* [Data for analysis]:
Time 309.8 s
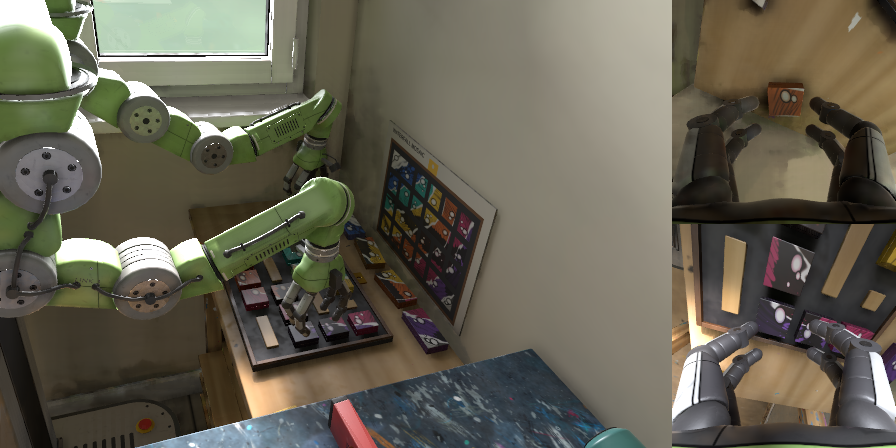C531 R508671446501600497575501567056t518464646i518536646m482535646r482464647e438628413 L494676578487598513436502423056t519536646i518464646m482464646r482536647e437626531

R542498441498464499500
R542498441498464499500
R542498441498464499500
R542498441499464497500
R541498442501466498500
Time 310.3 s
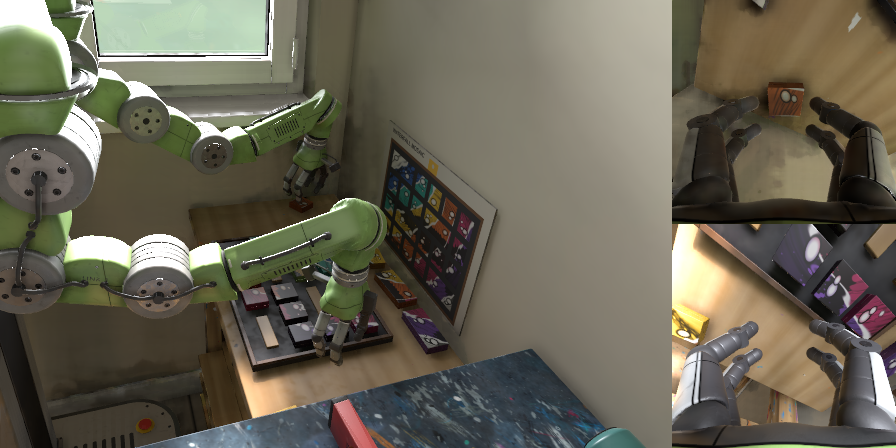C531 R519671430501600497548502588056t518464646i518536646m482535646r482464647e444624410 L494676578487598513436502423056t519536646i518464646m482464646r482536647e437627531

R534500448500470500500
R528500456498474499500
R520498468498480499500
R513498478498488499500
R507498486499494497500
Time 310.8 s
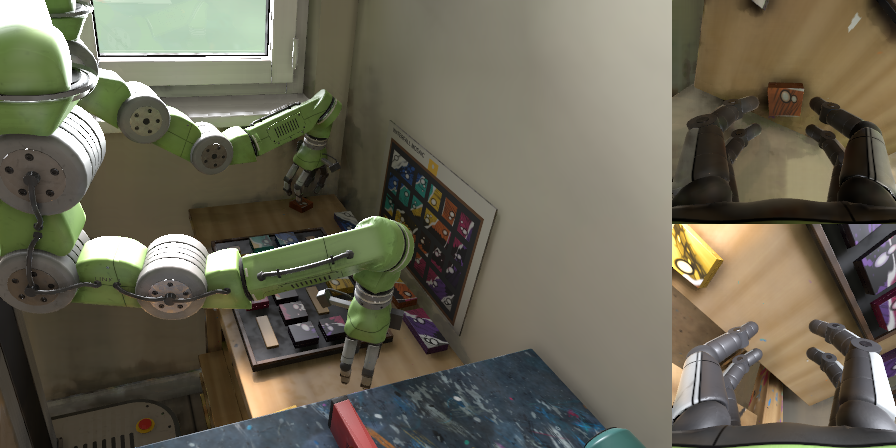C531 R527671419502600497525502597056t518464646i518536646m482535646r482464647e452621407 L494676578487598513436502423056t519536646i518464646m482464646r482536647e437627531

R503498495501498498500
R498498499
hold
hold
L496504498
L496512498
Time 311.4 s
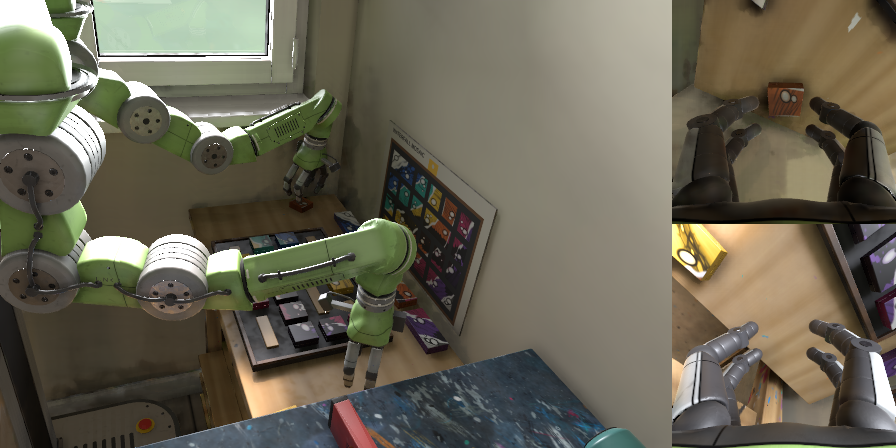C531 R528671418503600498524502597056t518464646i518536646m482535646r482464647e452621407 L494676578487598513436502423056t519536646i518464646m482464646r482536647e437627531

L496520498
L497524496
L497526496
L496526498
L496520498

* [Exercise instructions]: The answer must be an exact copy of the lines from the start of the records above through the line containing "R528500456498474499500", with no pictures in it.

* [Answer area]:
Time 309.8 s
C531 R508671446501600497575501567056t518464646i518536646m482535646r482464647e438628413 L494676578487598513436502423056t519536646i518464646m482464646r482536647e437626531

R542498441498464499500
R542498441498464499500
R542498441498464499500
R542498441499464497500
R541498442501466498500
Time 310.3 s
C531 R519671430501600497548502588056t518464646i518536646m482535646r482464647e444624410 L494676578487598513436502423056t519536646i518464646m482464646r482536647e437627531

R534500448500470500500
R528500456498474499500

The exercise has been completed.